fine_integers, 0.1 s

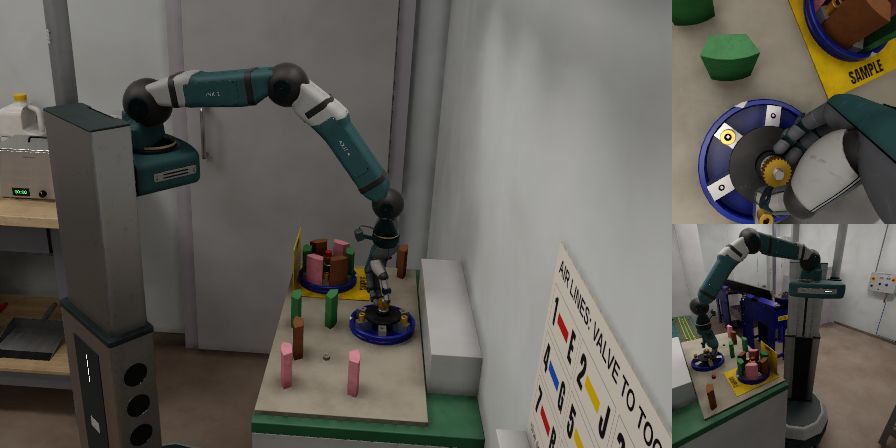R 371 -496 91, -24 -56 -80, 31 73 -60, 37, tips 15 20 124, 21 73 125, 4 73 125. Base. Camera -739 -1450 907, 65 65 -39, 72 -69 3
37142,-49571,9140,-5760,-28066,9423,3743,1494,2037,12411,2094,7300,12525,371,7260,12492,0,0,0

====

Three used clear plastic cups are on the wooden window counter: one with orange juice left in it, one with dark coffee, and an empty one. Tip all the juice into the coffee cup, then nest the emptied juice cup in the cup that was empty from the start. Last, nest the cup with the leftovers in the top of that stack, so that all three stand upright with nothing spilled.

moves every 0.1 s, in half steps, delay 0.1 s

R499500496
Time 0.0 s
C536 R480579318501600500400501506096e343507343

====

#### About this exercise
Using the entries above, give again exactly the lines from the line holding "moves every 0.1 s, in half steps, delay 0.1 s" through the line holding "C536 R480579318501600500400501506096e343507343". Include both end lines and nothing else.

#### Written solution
moves every 0.1 s, in half steps, delay 0.1 s

R499500496
Time 0.0 s
C536 R480579318501600500400501506096e343507343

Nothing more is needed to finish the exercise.